C’s wide character support, for example. It was introduced as an amendment to the ISO C90 standard, and intended to add support for dealing with multilingual text to the C standard. It added a new character type – “wide characters” to the C standard, provided by the type wchar_t, which was intended to provide one character per character – as opposed to the legacy “char” which simply cannot provide this.
Some systems ran with this. For example, when the Windows NT team were designing the Win32 API, they standardized on Unicode everywhere. All the system functions which dealt with strings took and returned Unicode strings. They acknowledged that nobody would port their legacy applications if they didn’t provide any backwards compatibility, so they also provided non-Unicode versions of all these functions, but internally they just called through to the Unicode versions.
Most others, however, took different paths with it. Unix, for example, moved to the newly introduced UTF-8 encoding, avoiding the need for a new set of APIs, though temporarily making working with the old legacy encoding in addition more difficult. (Sites today can still be found which run Unix machines with non-UTF encodings)
Mac OS Classic introduced Unicode support at the UI layer in order to support multilingual text. Mac OS X extended this with Foundation’s NSString (inherited from NeXTStep) and CFStringRef being “encoding agnostic”; exposing the internal storage only if the application asks for the encoding internally used (and otherwise translating as needed on access). The underlying system, however, inherited the Unix fondness for UTF-8.
Two issues affect people trying to use these features:
- The size of wchar_t differing between common platforms. Win32′s API lockin means that now wchar_t is forever stuck at 16-bit.
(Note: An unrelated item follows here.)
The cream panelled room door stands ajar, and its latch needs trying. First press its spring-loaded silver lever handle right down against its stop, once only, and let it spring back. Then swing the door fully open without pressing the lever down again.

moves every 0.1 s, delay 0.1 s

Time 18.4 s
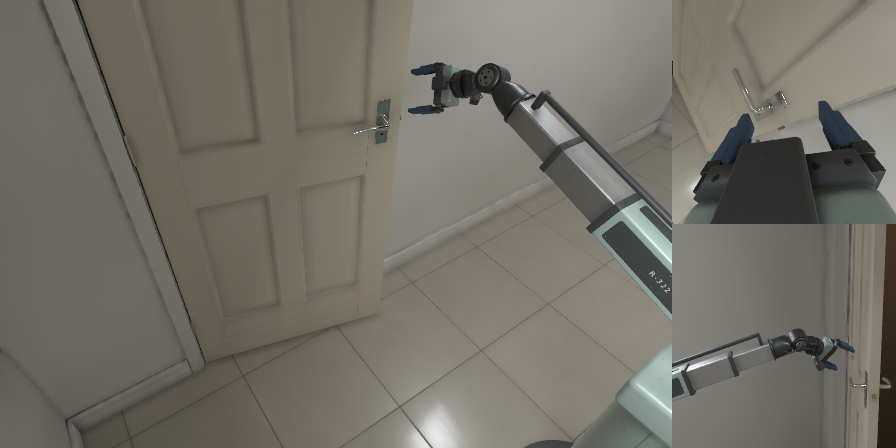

- Conformance issues. Most Unixes migrated to UCS-4 when Unicode 2.0 added the supplemental planes in order to conform to the C standard’s requirement that any character be fit a single wchar_t. Because it is confined by history, Windows applications will never be able to safely use the standard wide character functions
What this has meant is that most people needing Unicode support have rolled their own solutions. The older of these went for UTF-16, because at the time Unicode would be a 16-bit character set, and so stuck with that for compatibility. The newer of these have tended towards UTF-8, on the basis that once you’re dealing with a variable width encoding you may as well use the one which is more compact for most texts anyway.
In spite of the best of intentions, the wide character routines remain unused. Outside of Windows, the narrow I/O routines will satisfy the vast majority of users. On Windows, the wide I/O routines in both Microsoft’s and MinGW’s C runtime libraries are broken (when working with the terminal, anyway) to such an extent that they’re useless anyhow.
Today, if you need to actually do string processing, and it must be done in C (or C++), you’re far better off turning to an external library to do the work
Context: I’m in the process of implementing said routines